AI Can Be A Dangerous Tool: Here Are Some Of The Biggest Concerns Among Workers
Are people who know more about AI less likely to trust it? Recently, The Guardian newspaper ran a story about AI workers who warn others to stay away from AI. The interviewees were people who had been employed to train AI. They expressed concerns about unchecked biases, having to assess responses to medical matters they weren't qualified to address, unclear instructions, a lack of training, and unreasonably short deadlines. Many of them now warn their friends and family about the dangers of AI and have banned their children from using it.
Accusations of misinformation or bias in AI are not new. The Guardian article, however, is interesting because it reflects the opinions of people nobody usually thinks to ask – AI testers with first-hand experience of the hours of low-paid human labor behind every AI launch. When high-profile AI experts talk about the risks of AI, people are more likely to listen. The campaign group Pause AI has an AI Probability of Doom list, based on what different individuals say is the likelihood of a "very bad outcome" from AI. The list features AI experts who have written books and academic papers about the dangers of artificial intelligence.
Even big AI power brokers, with a vested interest in people funding and subscribing to AI, urge caution about blindly trusting AI. On the OpenAI podcast in June 2025, CEO Sam Altman said, "People have a very high degree of trust in ChatGPT, which is interesting because AI hallucinates. It should be the tech that you don't trust that much." Unlike the Guardian interviewees, however, Altman isn't discouraging people from using ChatGPT altogether.
What do AI Raters do?
Like the AI workers interviewed by the Guardian, I have served my time in the trenches of AI rating jobs. I imagine that many freelance writers have done the same during quiet spells. This was for third-party companies that are all still actively recruiting, so there's still a high demand for workers. In my case, I never knew which company's AI product I was helping to shape.

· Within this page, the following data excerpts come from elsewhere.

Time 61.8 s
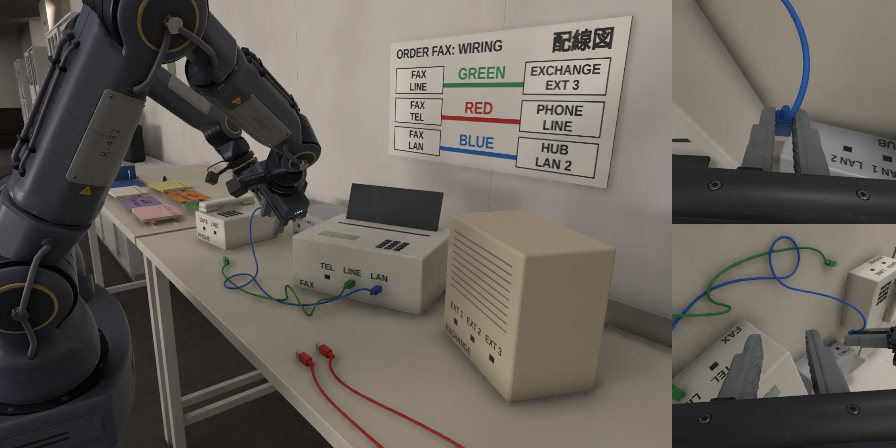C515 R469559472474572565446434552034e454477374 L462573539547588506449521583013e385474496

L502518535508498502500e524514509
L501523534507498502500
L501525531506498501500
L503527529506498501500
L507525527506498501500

You're given tasks like assessing AI responses against benchmarks, or composing AI prompts that test things like an LLM's ability to perform multi-stage requests or handle unclear instructions. Some tasks involved deliberately trying to get the LLM to violate its own rules on offensive content. Many of The Guardian's interviewees said that the time allocated to complete tasks was too short to allow for a considered, thorough result, which was also my experience. As one AI worker put it, "We're expected to help make the model better, yet we're often given vague or incomplete instructions, minimal training, and unrealistic time limits to complete tasks."

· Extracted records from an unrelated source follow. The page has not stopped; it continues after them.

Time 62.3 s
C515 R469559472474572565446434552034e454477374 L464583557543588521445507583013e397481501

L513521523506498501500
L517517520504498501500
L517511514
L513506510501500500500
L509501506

Did the experience of being part of a system that prioritized quick turnaround times above all else make me wary of AI? As a human writer who writes about AI, my relationship with it is complicated. I love the tech, but I hate the amount of low-quality AI slop it produces. I have a healthy skepticism about the quality of content it produces, but I wouldn't tell people not to use it. And while all the concerns expressed by the interviewees in the article are valid, it's worth remembering that human AI raters are only one part of the process when it comes to testing and fine-tuning AI models.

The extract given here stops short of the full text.